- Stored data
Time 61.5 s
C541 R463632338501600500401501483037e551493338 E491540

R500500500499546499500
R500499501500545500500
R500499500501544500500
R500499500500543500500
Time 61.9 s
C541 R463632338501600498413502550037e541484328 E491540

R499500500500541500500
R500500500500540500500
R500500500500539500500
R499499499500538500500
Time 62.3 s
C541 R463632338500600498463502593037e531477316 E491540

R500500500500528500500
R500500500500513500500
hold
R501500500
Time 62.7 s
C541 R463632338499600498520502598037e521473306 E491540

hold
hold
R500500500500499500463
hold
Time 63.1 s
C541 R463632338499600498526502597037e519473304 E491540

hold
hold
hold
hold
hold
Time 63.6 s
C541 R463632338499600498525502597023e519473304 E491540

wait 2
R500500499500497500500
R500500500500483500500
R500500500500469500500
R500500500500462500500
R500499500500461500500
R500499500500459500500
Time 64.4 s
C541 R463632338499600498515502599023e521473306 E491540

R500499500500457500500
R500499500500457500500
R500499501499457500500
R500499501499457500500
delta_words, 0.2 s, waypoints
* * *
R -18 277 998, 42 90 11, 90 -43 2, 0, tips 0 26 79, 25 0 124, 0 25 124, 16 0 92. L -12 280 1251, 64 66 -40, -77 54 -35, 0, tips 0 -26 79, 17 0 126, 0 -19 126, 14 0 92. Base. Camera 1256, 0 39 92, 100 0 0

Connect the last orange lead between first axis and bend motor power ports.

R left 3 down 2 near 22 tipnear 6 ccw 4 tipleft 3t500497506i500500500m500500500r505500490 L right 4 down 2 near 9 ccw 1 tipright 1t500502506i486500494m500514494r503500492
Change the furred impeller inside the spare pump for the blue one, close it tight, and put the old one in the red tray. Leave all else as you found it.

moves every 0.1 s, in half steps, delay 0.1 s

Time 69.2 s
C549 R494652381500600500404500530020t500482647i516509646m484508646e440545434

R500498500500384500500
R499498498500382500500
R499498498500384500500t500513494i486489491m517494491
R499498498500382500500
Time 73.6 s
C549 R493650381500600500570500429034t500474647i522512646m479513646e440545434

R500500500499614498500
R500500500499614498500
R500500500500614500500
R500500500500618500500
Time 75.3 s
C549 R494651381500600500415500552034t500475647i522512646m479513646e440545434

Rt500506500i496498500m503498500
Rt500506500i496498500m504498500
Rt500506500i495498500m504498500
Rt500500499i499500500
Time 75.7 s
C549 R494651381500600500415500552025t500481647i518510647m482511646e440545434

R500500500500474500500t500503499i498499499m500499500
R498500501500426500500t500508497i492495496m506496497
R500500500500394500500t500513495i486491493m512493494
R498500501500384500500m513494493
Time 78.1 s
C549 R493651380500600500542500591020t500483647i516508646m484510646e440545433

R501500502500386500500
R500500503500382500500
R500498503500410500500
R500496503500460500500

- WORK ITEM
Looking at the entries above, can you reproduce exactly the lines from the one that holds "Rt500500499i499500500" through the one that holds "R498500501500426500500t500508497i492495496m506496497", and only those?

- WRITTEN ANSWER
Rt500500499i499500500
Time 75.7 s
C549 R494651381500600500415500552025t500481647i518510647m482511646e440545434

R500500500500474500500t500503499i498499499m500499500
R498500501500426500500t500508497i492495496m506496497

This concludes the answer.